= Santa Sperandia, Cingoli =

Roman Catholic church in Marche, Italy

Santa Sperandia is a Baroque-style, Roman Catholic church located on Via Santa Sperandia in the town of Cingoli, province of Macerata, region of Marche, Italy.

==History==
An oratory was built at the site in the 11th century, and dedicated to St Michael Archangel, patron of the Camaldolese order and a saint favored by the Lombards. By the 14th century, the oratory had been renamed in memory of Sister Sperandia, a Camaldolese nun who died in Cingoli in 1276. Originally from Gubbio, she had dedicated years to eremitic life in a grotto in Monte Acuto for some years, then moved to a small monastic community here, which was increased by Benedictine nuns from a nearby monastery of San Marco fuori Porta Mentana.

The adjacent medieval monastery housed a large monastic community until it was demolished by the Malatesta overlords in 1355. It was rebuilt soon after, and the veneration of body of Santa Sperandia, led to reconsecration of this church in 1562. Documents from 1573, take note of a Camaldolese order, but later ones show dependency on the Monte Cassino Abbey. In 1734 there were 47 nuns, and in 1853, 36. Like many monasteries, it risked suppression during the 19th century, and in 1898, the Benedictine nuns of Osimo moved here. In 2016, it remains an active monastery.

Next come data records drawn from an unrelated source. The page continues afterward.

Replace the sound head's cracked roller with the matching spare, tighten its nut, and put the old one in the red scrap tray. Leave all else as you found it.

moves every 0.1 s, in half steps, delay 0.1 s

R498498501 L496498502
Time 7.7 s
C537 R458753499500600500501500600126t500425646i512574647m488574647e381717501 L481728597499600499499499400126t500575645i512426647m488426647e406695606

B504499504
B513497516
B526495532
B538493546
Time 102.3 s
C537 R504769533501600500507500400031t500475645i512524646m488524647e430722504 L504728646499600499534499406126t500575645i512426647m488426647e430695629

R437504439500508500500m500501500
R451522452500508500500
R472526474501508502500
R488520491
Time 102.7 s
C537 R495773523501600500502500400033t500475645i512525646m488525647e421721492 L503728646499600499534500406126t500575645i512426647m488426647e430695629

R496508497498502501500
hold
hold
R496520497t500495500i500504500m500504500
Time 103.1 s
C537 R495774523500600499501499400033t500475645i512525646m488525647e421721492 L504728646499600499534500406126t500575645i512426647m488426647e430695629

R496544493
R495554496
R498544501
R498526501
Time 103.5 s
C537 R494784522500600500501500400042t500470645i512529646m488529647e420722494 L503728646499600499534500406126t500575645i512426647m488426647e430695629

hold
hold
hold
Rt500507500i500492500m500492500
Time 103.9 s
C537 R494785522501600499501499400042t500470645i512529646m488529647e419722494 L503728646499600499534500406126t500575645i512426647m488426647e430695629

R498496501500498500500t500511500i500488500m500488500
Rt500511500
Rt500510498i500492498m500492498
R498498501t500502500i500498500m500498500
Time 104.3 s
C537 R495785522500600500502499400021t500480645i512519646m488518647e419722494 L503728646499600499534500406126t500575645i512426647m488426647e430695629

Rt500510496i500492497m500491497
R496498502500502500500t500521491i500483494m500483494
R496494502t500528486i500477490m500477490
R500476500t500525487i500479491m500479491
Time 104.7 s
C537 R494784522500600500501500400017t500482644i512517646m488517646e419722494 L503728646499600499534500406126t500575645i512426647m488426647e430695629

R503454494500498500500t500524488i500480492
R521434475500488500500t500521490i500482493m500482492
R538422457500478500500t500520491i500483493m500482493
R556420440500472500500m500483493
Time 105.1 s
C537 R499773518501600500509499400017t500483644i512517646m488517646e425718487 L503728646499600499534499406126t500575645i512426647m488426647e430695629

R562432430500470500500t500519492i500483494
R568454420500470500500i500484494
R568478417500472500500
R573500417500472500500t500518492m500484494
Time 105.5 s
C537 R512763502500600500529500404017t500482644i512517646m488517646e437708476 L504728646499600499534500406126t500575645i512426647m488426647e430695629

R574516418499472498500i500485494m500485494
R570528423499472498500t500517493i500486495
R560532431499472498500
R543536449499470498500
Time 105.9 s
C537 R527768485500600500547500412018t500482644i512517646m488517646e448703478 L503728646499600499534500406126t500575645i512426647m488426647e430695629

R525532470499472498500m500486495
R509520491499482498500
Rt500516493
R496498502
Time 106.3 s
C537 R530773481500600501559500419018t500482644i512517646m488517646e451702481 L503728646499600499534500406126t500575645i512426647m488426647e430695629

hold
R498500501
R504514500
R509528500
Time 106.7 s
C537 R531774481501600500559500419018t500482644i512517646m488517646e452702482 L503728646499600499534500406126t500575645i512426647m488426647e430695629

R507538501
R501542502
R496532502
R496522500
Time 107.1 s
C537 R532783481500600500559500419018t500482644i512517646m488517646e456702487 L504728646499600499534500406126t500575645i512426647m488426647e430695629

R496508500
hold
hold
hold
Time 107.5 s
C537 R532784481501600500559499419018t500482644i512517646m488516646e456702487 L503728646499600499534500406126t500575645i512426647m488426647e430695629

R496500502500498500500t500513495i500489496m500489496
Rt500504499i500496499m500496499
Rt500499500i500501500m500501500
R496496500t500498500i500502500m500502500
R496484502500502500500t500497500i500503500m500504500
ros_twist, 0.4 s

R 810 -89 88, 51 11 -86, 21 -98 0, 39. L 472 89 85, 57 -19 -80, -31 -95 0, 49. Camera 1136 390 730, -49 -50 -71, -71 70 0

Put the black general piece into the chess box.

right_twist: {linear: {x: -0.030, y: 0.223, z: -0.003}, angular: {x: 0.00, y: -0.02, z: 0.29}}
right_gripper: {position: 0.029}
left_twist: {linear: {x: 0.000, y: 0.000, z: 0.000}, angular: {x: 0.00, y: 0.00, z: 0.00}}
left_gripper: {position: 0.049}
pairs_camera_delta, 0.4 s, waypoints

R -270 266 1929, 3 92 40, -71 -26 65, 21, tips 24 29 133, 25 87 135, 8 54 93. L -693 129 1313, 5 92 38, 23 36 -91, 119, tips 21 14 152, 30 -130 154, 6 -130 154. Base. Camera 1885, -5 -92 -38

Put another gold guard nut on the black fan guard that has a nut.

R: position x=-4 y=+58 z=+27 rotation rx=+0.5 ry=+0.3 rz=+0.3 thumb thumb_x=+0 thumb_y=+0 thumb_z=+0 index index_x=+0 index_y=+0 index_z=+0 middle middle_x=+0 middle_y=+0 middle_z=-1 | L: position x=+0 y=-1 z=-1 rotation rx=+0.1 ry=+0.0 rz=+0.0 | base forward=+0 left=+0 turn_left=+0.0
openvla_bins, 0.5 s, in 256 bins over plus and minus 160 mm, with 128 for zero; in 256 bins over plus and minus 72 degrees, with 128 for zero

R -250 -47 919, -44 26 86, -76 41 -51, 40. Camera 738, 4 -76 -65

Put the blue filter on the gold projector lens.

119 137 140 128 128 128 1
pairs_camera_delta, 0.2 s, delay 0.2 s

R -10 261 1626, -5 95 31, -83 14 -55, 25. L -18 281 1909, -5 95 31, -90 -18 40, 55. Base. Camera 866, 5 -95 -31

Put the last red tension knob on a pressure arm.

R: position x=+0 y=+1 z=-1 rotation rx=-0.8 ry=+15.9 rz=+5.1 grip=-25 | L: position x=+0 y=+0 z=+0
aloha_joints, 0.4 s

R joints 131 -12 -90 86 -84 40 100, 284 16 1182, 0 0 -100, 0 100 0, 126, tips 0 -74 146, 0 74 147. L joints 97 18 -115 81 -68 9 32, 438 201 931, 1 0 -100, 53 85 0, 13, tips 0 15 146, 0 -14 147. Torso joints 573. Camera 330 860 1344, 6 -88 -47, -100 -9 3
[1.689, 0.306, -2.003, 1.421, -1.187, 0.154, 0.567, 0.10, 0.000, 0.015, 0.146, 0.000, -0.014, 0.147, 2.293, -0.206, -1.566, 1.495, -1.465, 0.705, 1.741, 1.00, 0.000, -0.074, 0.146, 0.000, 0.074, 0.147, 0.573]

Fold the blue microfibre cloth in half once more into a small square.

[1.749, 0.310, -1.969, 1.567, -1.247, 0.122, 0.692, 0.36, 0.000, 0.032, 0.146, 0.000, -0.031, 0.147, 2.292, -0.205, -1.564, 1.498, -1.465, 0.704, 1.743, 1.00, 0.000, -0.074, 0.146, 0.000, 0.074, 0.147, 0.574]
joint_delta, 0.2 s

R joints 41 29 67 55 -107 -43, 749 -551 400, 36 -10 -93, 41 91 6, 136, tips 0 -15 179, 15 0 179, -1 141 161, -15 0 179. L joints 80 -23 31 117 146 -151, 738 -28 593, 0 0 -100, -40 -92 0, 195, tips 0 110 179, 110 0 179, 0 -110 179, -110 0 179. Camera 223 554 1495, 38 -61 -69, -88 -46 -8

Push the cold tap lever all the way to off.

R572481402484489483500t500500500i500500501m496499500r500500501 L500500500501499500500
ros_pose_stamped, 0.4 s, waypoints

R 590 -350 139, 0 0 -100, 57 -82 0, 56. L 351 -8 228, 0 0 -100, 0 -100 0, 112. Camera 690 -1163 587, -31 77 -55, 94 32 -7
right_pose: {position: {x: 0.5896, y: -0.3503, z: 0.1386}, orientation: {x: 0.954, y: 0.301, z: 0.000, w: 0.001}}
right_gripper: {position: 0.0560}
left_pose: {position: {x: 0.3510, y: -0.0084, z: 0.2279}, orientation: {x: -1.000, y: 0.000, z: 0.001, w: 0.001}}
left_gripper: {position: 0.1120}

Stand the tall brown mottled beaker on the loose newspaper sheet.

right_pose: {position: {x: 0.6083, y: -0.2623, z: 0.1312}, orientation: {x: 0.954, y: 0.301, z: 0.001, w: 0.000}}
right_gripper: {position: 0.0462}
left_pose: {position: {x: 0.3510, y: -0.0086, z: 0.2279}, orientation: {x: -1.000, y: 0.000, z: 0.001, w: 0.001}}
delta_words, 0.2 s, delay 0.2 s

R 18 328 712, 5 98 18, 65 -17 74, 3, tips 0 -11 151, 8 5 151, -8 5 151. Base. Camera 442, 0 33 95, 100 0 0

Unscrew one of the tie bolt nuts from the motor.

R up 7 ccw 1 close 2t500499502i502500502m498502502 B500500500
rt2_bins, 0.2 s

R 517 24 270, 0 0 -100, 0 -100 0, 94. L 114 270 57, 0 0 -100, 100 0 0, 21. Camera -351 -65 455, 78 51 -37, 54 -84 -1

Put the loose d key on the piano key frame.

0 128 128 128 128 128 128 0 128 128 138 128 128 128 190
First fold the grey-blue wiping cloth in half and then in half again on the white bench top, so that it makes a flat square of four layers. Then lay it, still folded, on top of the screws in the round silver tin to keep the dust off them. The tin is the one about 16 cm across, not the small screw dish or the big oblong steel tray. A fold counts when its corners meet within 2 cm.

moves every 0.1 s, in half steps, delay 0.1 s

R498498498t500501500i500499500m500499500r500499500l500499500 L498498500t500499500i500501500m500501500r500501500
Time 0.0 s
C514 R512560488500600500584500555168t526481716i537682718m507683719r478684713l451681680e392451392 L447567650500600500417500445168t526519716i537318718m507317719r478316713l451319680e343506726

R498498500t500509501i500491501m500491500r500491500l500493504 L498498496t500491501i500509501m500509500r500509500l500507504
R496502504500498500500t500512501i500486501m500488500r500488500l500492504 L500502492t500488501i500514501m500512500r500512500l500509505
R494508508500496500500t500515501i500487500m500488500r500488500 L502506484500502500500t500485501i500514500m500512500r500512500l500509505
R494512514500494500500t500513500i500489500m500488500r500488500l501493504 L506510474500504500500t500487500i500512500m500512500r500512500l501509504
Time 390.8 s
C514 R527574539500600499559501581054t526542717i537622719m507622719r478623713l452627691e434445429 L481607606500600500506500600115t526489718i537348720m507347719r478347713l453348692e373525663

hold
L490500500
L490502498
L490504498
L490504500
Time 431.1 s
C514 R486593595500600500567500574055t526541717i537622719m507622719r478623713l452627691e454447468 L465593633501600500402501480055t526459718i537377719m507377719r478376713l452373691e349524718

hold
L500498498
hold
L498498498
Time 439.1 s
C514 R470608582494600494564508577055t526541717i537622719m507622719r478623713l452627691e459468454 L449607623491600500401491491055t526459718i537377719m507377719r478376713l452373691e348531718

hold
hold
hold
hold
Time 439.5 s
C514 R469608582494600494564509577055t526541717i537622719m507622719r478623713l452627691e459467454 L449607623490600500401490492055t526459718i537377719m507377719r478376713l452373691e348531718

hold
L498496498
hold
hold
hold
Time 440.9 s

The church underwent refurbishments during the 16th and 17th centuries, leading to its present Baroque decoration. The brick facade is narrow, with a protruding center framed by Tuscan pilasters, and with a small central oculus. The narthex is octagonal, and leads to a single nave with a barrel vault. The main altarpiece is an oval depicting Santa Sperandia and the Miracle of the Cherries, wherein she was fed by an angel while residing in the cave of Monte Acuto. The canvas is painted by Pier Simone Fanelli. The "uncorrupted" corpse of the Saint is on display in an altar designed between 1633 and 1639 by Annibale Ricca of Cingoli. Another altarpiece in the church depicts Santa Francesca Romana in Adoration of Madonna and Child by Giuseppe Ghezzi. The counter-façade has a carved and gilded wood choir and organ loft, attributed to Cosmo Scoccianti. Other paintings in the church include a Enthroned Madonna and Saints by Antonio da Faenza, and a Crucifixion, copy of a work by Scipione Pulzoni.